Globally, attention is increasingly shifting toward specialized AI models designed for specific industries, languages, and regional markets rather than universal systems built primarily for English-speaking users. That shift could create space for Arabic-first AI ecosystems to emerge independently.
“We are moving toward Arabic and Egyptian AI models capable of reducing operational costs and making AI more accessible,” Ismaeel said. “The more localized these systems become, the faster adoption will accelerate.”
For investors and entrepreneurs, the Arabic AI gap is increasingly becoming a commercial thesis rather than simply a technological challenge. Industry players believe the future may belong less to companies translating Western AI products into Arabic and more to businesses building Arabic-native systems from the ground up, including conversational AI, voice assistants, education platforms, legal tools, healthcare applications, and SME-focused automation systems.
Looking ahead
The future of AI in the Arab world may ultimately depend less on raw computational power and more on cultural fluency.
Arabic remains one of the world’s largest linguistic blind spots in AI despite representing hundreds of millions of consumers across high-growth markets. The challenge is not merely translation. It is context, dialect, emotion, regulation, and behavior.

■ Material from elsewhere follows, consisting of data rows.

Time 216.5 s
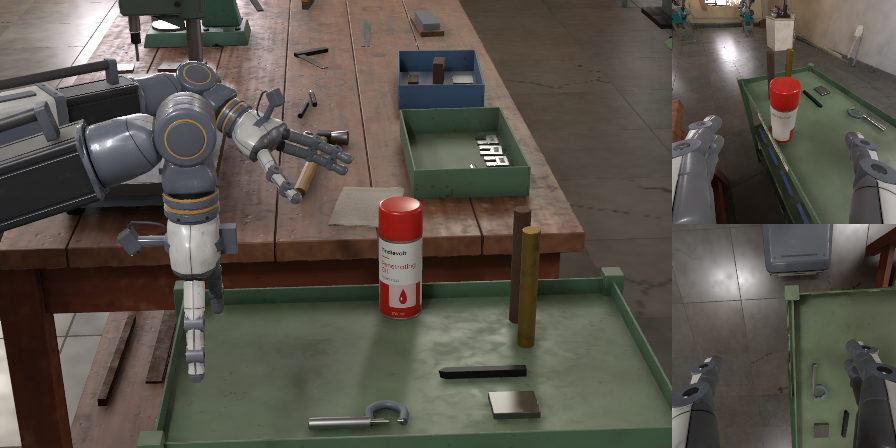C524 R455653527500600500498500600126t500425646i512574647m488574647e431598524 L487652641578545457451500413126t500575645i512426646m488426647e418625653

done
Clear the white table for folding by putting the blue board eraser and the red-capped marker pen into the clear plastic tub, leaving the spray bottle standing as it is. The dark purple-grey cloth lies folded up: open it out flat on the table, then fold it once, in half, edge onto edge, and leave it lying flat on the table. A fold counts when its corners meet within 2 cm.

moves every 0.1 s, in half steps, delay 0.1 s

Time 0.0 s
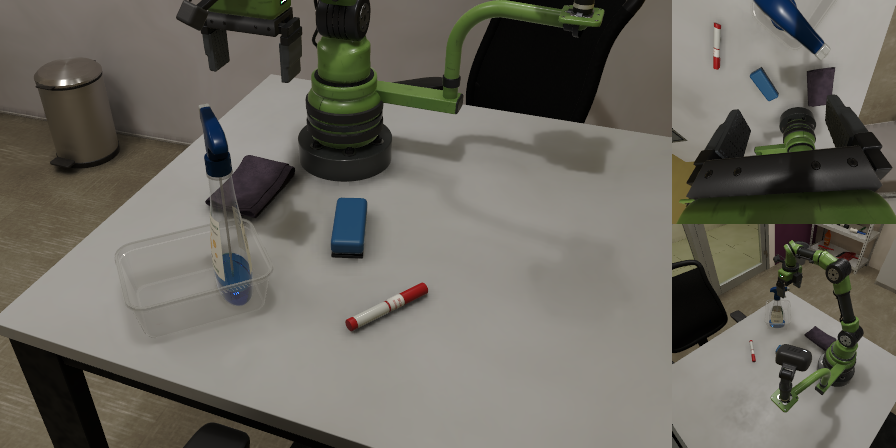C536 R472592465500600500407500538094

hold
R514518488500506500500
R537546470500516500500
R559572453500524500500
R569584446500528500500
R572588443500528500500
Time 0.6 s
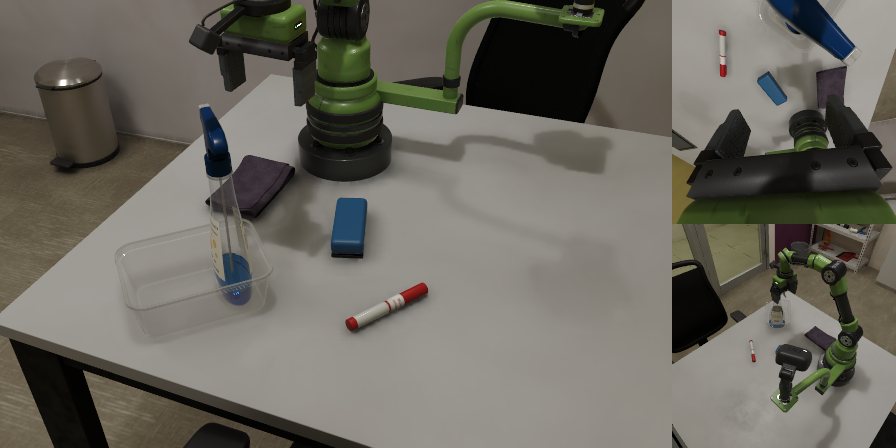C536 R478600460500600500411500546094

For Egypt, that gap represents more than a technological obstacle. It represents a strategic economic opportunity. As the AI industry shifts toward localized, sector-specific systems capable of serving distinct markets more efficiently, Egypt’s combination of engineering talent, startup activity, growing infrastructure investment, and access to one of the region’s largest Arabic-speaking populations positions it uniquely within that transition.
The road ahead remains complex. Arabic AI still faces structural hurdles ranging from fragmented dialects and expensive infrastructure to limited datasets and uncertain monetization models. Yet the direction of the market is becoming increasingly clear: the future winners in AI may not simply be those building the largest systems, but those building systems people trust, understand, and naturally interact with.